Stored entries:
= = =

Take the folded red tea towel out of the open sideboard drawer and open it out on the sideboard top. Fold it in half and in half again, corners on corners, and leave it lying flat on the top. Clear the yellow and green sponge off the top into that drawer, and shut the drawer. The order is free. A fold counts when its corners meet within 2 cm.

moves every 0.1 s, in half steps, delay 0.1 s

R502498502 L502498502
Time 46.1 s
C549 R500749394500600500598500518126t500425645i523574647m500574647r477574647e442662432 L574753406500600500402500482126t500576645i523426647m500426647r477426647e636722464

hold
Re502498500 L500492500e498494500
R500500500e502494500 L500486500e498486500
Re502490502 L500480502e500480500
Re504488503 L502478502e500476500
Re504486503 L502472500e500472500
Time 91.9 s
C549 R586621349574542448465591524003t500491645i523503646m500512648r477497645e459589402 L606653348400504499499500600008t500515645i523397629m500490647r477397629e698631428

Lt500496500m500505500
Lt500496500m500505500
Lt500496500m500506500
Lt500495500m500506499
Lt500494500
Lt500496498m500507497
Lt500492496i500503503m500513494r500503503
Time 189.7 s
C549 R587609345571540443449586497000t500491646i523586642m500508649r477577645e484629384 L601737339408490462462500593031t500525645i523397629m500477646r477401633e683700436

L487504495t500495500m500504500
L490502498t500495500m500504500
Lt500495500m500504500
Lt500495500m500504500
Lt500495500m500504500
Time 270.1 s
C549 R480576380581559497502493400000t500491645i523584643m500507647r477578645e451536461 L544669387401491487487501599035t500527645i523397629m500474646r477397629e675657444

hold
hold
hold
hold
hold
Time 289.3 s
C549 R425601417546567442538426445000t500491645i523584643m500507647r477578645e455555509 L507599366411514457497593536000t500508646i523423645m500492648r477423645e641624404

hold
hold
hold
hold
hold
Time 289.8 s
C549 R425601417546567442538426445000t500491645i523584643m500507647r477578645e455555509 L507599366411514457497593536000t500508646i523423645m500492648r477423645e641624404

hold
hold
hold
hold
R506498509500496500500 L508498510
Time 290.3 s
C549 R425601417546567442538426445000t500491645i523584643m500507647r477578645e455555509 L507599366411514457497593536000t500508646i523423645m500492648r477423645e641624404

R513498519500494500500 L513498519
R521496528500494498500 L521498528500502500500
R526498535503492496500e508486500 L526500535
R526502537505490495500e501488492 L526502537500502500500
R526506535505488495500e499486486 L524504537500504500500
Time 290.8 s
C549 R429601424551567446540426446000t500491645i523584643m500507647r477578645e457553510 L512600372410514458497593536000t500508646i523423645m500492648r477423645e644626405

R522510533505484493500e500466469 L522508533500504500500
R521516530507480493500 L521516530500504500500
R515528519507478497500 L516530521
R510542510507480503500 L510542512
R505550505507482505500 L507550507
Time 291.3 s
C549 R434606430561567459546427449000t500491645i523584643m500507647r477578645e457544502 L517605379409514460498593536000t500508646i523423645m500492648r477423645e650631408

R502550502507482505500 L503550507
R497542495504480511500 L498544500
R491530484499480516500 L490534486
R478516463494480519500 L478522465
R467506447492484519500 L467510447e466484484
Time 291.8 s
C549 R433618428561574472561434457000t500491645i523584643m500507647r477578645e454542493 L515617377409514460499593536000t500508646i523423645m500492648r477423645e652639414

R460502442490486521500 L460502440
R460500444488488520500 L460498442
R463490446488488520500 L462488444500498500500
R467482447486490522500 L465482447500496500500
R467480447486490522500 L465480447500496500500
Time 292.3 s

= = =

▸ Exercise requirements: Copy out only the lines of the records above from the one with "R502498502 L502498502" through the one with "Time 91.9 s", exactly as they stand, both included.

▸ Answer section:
R502498502 L502498502
Time 46.1 s
C549 R500749394500600500598500518126t500425645i523574647m500574647r477574647e442662432 L574753406500600500402500482126t500576645i523426647m500426647r477426647e636722464

hold
Re502498500 L500492500e498494500
R500500500e502494500 L500486500e498486500
Re502490502 L500480502e500480500
Re504488503 L502478502e500476500
Re504486503 L502472500e500472500
Time 91.9 s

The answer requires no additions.